Seumpama buah syariat adalah kulit. Kulit tanpa biji tentu tak bisa ditanam. Artinya, amal kita hanya akan bernilai duniawi: masuk di akal tidak masuk di hati. Berpenyanggah namun tidak berpondasi. Tidak bisa menjadi simpanan akhirat alias “zonk”.
Pola hidup dan amal seperti inilah yang kelak akan banyak membuat ahli ibadah terkaget-kaget. Perhatiannya akan bungkus semata membuat mereka terhenyak. Menerima catatan amal ternyata tertulis: “Anda belum beruntung”.
Baik di sisi makhluk, sempurna di mata dunia, namun merugi di sisi Allah. Mereka shalat, tapi shalatnya membuat mereka celaka. Mereka membaca ayat-ayatNya, namun sebatas terhenti di kerongkongan. Puasa mereka adalah puasa tak lebih lapar dan dahaga. Bila bersedekah hanya untuk pamer.
Sementara hakikat, seumpama buah ia adalah biji. Biji tanpa kulit, selain tak bisa dimakan; mentah dan pahit. Mereka yang benar-benar berhakikat dan menekuni ilmu biji ini, maka buruk di mata dunia namun mungkin saja baik di sisi Allah.
Mereka tampak tak punya amal apa-apa. Tapi keberadaannya tiada merugikan orang lain, ibadah-ibadahnya pun lebih mengutamakan ibadah batiniah atau tersembunyi. Hanya saja, tanpa amal syariat mereka rentan diperdaya Iblis dan disesatkan setan.

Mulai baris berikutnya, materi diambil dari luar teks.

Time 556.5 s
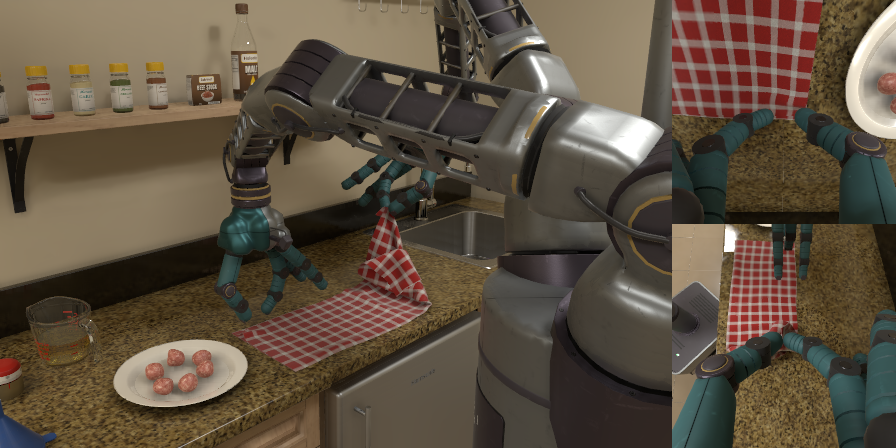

Pemahaman mereka akan kesejatian bukannya menjadikannya buah ketaatan kepadaNya, justru sebaliknya menafikan kodratnya sebagai makhluk jasadi. Inilah tauhid yang tanpa memasuki pintu rasulullah.
Sama seperti ahli syariat semata, mereka akan direkrut Iblis untuk merasa baik dan jumawa secara samar. Bedanya, mereka menampilkan keburukan namun di sisi lainnya suka merendahkan orang-orang yang taat, tunduk dan berserah diri pada Allah.
Lantas, bagaimanakah mengawinkan keduanya itu? Antara kulit dan biji? Tiada lain adalah dengan cara bertarekat atau menempuh jalan suluk (salik). Baik itu dari kulit ke biji, maupun dari biji ke kulit. Dari situlah nantinya antara kulit dan biji terbentuklah namanya isi (daging buah). Maka lengkaplah ia menjadi buah yang utuh dan matang: bisa dimakan, dan bijinya pun bisa ditanam. Itulah buah makrifat, pertemuan antara lahir dan batin.
Maka saatnya lah buah itu dinikmati, dan kemudian bijinya ditanam menjadi pohon makrifatullah. Maka amal yang selaras, antara biji dan kulit, antara syariat dan hakikat, antara hati dan jasad itu akan menutupi lubang-lubag amal dan persaksian yang sebelumnya bopeng dan tak lengkap.